Selecting a sheltered cove, which appeared to be at the mouth of a small creek, we beached the boat, and leaving two men to guard it started inland toward a grove of trees. Before we reached it an animal came out of it and advanced confidently toward us, showing no signs of either fear or hostility. It was a hideous creature, not altogether like anything that we had ever seen, but on its close approach we recognized it as a dog, of an unimaginably loathsome breed. As we were nearly famished one of the sailors shot it for food. Instantly a great crowd of persons, who had doubtless been watching us from among the trees, rushed upon us with fierce exclamations and surrounded us, making the most threatening gestures and brandishing unfamiliar weapons. Unable to resist such odds we were seized, bound with cords and dragged into the forest almost before we knew what had happened to us. Observing the nature of our reception the ship’s crew hastily weighed anchor and sailed away. We never again saw them.

Beyond the trees concealing it from the sea was a great city, and thither we were taken. It was Gumammam, the capital of Ganegwag, whose people are dog-worshipers. The fate of my companions I never learned, for although I remained in the country for seven years, much of the time as a prisoner, and learned to speak its language, no answer was ever given to my many inquiries about my unfortunate friends.

The Ganegwagians are an ancient race with a history covering a period of ten thousand supintroes. In stature they are large, in color blue, with crimson hair and yellow eyes. They live to a great age, sometimes as much as twenty supintroes, their climate being so wholesome that even the aged have to sail to a distant island in order to die. Whenever a sufficient number of them reach what they call “the age of going away”

they embark on a government ship and in the midst of impressive public rites and ceremonies set sail for “the Isle of the Happy Change.” Of their strange civilization, their laws, manners and customs, their copper clothing and liquid houses I have written—at perhaps too great length—in my famous book, “Ganegwag the Incredible.” Here I shall confine myself to their religion, certainly the most amazing form of superstition in the world.

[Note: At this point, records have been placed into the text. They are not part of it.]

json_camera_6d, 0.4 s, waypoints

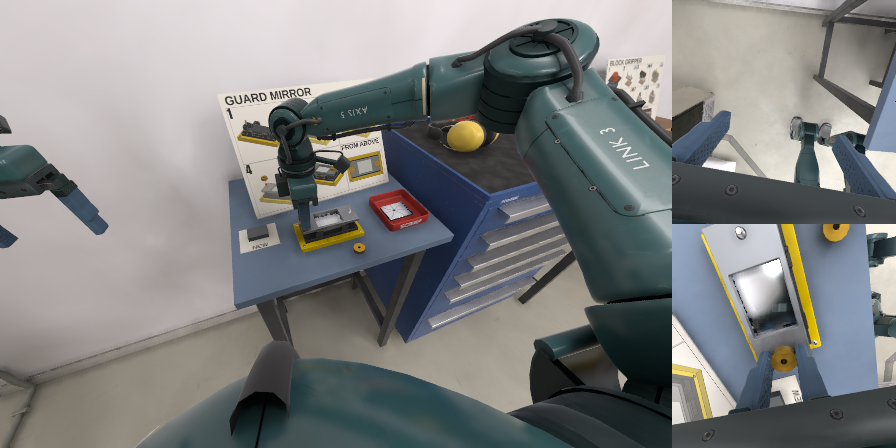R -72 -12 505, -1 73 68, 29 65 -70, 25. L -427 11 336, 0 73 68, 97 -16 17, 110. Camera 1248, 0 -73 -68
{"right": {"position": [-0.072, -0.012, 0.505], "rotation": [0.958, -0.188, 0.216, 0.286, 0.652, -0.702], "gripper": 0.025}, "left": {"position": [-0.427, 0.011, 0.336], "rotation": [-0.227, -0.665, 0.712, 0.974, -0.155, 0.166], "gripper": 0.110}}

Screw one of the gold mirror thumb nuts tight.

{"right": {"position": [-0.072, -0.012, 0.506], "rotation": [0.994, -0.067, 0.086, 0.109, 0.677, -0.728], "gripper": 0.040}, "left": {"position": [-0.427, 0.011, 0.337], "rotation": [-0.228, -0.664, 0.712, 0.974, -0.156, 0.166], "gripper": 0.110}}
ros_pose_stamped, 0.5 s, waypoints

Nowhere, it is believed, but in Ganegwag has so vile a creature as the dog obtained general recognition as a deity. There this filthy beast is considered so divine that it is freely admitted to the domestic circle and cherished as an honored guest. Scarcely a family that is able to support a dog is without one, and some have as many as a half-dozen. Indeed, the dog is the special deity of the poor, those families having most that are least able to maintain them. In some sections of the country, particularly the southern and southwestern provinces, the number of dogs is estimated to be greater than that of the children, as is the cost of their maintenance. In families of the rich they are fewer in number, but more sacredly cherished, especially by the female members, who lavish upon them a wealth of affection not always granted to the husband and children, and distinguish them with indescribable attentions and endearments.